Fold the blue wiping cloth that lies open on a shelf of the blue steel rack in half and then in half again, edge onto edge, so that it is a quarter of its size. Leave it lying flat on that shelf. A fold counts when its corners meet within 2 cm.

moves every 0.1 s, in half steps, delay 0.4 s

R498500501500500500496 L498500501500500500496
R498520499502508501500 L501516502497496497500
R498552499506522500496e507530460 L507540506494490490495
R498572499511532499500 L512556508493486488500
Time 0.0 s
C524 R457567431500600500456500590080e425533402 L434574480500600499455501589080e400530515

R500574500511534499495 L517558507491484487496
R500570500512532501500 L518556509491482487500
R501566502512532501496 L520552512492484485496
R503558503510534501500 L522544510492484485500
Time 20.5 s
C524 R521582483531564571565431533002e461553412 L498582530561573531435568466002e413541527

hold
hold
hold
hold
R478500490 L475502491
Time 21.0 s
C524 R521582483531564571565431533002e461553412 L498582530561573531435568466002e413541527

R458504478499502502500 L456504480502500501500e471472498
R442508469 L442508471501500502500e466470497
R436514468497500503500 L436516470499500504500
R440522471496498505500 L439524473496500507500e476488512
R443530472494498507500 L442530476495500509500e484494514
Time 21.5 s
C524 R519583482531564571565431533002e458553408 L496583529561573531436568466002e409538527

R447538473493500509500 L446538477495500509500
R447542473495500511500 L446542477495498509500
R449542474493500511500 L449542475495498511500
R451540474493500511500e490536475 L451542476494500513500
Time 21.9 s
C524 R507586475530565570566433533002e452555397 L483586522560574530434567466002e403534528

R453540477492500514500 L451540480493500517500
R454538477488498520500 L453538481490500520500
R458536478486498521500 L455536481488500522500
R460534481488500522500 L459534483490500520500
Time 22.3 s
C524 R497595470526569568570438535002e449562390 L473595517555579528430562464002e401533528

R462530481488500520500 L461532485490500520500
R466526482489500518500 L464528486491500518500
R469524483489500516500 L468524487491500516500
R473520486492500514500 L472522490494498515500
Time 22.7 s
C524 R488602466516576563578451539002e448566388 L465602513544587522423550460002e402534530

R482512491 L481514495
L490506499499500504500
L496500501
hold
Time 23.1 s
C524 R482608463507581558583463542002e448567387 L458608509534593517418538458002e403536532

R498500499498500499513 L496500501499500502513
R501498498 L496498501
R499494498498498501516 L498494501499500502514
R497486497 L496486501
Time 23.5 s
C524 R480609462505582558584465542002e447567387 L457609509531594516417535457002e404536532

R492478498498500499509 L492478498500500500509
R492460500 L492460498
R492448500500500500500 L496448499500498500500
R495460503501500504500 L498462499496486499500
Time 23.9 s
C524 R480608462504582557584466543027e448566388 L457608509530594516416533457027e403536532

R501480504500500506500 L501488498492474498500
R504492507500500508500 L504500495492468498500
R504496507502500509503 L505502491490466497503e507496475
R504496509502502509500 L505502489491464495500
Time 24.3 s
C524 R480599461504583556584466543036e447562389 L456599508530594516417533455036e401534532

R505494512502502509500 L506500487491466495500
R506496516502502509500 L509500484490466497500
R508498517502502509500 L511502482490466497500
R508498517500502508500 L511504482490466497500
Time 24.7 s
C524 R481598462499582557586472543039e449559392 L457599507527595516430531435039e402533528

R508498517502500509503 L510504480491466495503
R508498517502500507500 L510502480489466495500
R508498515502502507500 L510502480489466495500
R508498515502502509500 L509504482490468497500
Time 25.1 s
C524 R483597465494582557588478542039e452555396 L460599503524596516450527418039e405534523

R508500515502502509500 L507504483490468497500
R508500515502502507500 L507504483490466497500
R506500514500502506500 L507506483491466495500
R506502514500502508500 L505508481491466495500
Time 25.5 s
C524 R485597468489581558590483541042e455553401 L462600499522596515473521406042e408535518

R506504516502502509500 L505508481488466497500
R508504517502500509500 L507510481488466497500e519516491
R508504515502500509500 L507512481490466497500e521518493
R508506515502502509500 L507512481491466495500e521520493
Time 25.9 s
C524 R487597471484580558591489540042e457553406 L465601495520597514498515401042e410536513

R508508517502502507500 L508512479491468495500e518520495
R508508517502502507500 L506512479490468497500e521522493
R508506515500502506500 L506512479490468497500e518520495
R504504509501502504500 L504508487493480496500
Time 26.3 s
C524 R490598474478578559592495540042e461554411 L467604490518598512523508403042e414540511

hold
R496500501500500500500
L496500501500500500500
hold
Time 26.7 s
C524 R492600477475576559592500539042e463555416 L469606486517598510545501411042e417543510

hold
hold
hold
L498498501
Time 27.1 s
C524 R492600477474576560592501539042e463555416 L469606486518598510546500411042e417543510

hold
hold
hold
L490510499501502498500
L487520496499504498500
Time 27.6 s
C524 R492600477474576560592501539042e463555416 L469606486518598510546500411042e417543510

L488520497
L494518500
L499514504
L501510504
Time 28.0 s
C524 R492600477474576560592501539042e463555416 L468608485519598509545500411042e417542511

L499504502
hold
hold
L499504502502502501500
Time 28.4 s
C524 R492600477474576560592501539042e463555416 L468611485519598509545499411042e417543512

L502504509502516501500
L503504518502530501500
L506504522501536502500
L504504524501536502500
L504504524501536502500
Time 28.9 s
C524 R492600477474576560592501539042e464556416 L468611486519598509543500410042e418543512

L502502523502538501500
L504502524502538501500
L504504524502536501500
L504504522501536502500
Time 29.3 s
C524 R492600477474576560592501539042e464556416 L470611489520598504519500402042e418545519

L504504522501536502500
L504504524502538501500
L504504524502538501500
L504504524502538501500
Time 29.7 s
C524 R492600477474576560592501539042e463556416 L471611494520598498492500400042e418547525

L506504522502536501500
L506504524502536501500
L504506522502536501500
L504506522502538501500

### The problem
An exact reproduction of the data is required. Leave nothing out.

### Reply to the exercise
Fold the blue wiping cloth that lies open on a shelf of the blue steel rack in half and then in half again, edge onto edge, so that it is a quarter of its size. Leave it lying flat on that shelf. A fold counts when its corners meet within 2 cm.

moves every 0.1 s, in half steps, delay 0.4 s

R498500501500500500496 L498500501500500500496
R498520499502508501500 L501516502497496497500
R498552499506522500496e507530460 L507540506494490490495
R498572499511532499500 L512556508493486488500
Time 0.0 s
C524 R457567431500600500456500590080e425533402 L434574480500600499455501589080e400530515

R500574500511534499495 L517558507491484487496
R500570500512532501500 L518556509491482487500
R501566502512532501496 L520552512492484485496
R503558503510534501500 L522544510492484485500
Time 20.5 s
C524 R521582483531564571565431533002e461553412 L498582530561573531435568466002e413541527

hold
hold
hold
hold
R478500490 L475502491
Time 21.0 s
C524 R521582483531564571565431533002e461553412 L498582530561573531435568466002e413541527

R458504478499502502500 L456504480502500501500e471472498
R442508469 L442508471501500502500e466470497
R436514468497500503500 L436516470499500504500
R440522471496498505500 L439524473496500507500e476488512
R443530472494498507500 L442530476495500509500e484494514
Time 21.5 s
C524 R519583482531564571565431533002e458553408 L496583529561573531436568466002e409538527

R447538473493500509500 L446538477495500509500
R447542473495500511500 L446542477495498509500
R449542474493500511500 L449542475495498511500
R451540474493500511500e490536475 L451542476494500513500
Time 21.9 s
C524 R507586475530565570566433533002e452555397 L483586522560574530434567466002e403534528

R453540477492500514500 L451540480493500517500
R454538477488498520500 L453538481490500520500
R458536478486498521500 L455536481488500522500
R460534481488500522500 L459534483490500520500
Time 22.3 s
C524 R497595470526569568570438535002e449562390 L473595517555579528430562464002e401533528

R462530481488500520500 L461532485490500520500
R466526482489500518500 L464528486491500518500
R469524483489500516500 L468524487491500516500
R473520486492500514500 L472522490494498515500
Time 22.7 s
C524 R488602466516576563578451539002e448566388 L465602513544587522423550460002e402534530

R482512491 L481514495
L490506499499500504500
L496500501
hold
Time 23.1 s
C524 R482608463507581558583463542002e448567387 L458608509534593517418538458002e403536532

R498500499498500499513 L496500501499500502513
R501498498 L496498501
R499494498498498501516 L498494501499500502514
R497486497 L496486501
Time 23.5 s
C524 R480609462505582558584465542002e447567387 L457609509531594516417535457002e404536532

R492478498498500499509 L492478498500500500509
R492460500 L492460498
R492448500500500500500 L496448499500498500500
R495460503501500504500 L498462499496486499500
Time 23.9 s
C524 R480608462504582557584466543027e448566388 L457608509530594516416533457027e403536532

R501480504500500506500 L501488498492474498500
R504492507500500508500 L504500495492468498500
R504496507502500509503 L505502491490466497503e507496475
R504496509502502509500 L505502489491464495500
Time 24.3 s
C524 R480599461504583556584466543036e447562389 L456599508530594516417533455036e401534532

R505494512502502509500 L506500487491466495500
R506496516502502509500 L509500484490466497500
R508498517502502509500 L511502482490466497500
R508498517500502508500 L511504482490466497500
Time 24.7 s
C524 R481598462499582557586472543039e449559392 L457599507527595516430531435039e402533528

R508498517502500509503 L510504480491466495503
R508498517502500507500 L510502480489466495500
R508498515502502507500 L510502480489466495500
R508498515502502509500 L509504482490468497500
Time 25.1 s
C524 R483597465494582557588478542039e452555396 L460599503524596516450527418039e405534523

R508500515502502509500 L507504483490468497500
R508500515502502507500 L507504483490466497500
R506500514500502506500 L507506483491466495500
R506502514500502508500 L505508481491466495500
Time 25.5 s
C524 R485597468489581558590483541042e455553401 L462600499522596515473521406042e408535518

R506504516502502509500 L505508481488466497500
R508504517502500509500 L507510481488466497500e519516491
R508504515502500509500 L507512481490466497500e521518493
R508506515502502509500 L507512481491466495500e521520493
Time 25.9 s
C524 R487597471484580558591489540042e457553406 L465601495520597514498515401042e410536513

R508508517502502507500 L508512479491468495500e518520495
R508508517502502507500 L506512479490468497500e521522493
R508506515500502506500 L506512479490468497500e518520495
R504504509501502504500 L504508487493480496500
Time 26.3 s
C524 R490598474478578559592495540042e461554411 L467604490518598512523508403042e414540511

hold
R496500501500500500500
L496500501500500500500
hold
Time 26.7 s
C524 R492600477475576559592500539042e463555416 L469606486517598510545501411042e417543510

hold
hold
hold
L498498501
Time 27.1 s
C524 R492600477474576560592501539042e463555416 L469606486518598510546500411042e417543510

hold
hold
hold
L490510499501502498500
L487520496499504498500
Time 27.6 s
C524 R492600477474576560592501539042e463555416 L469606486518598510546500411042e417543510

L488520497
L494518500
L499514504
L501510504
Time 28.0 s
C524 R492600477474576560592501539042e463555416 L468608485519598509545500411042e417542511

L499504502
hold
hold
L499504502502502501500
Time 28.4 s
C524 R492600477474576560592501539042e463555416 L468611485519598509545499411042e417543512

L502504509502516501500
L503504518502530501500
L506504522501536502500
L504504524501536502500
L504504524501536502500
Time 28.9 s
C524 R492600477474576560592501539042e464556416 L468611486519598509543500410042e418543512

L502502523502538501500
L504502524502538501500
L504504524502536501500
L504504522501536502500
Time 29.3 s
C524 R492600477474576560592501539042e464556416 L470611489520598504519500402042e418545519

L504504522501536502500
L504504524502538501500
L504504524502538501500
L504504524502538501500
Time 29.7 s
C524 R492600477474576560592501539042e463556416 L471611494520598498492500400042e418547525

L506504522502536501500
L506504524502536501500
L504506522502536501500
L504506522502538501500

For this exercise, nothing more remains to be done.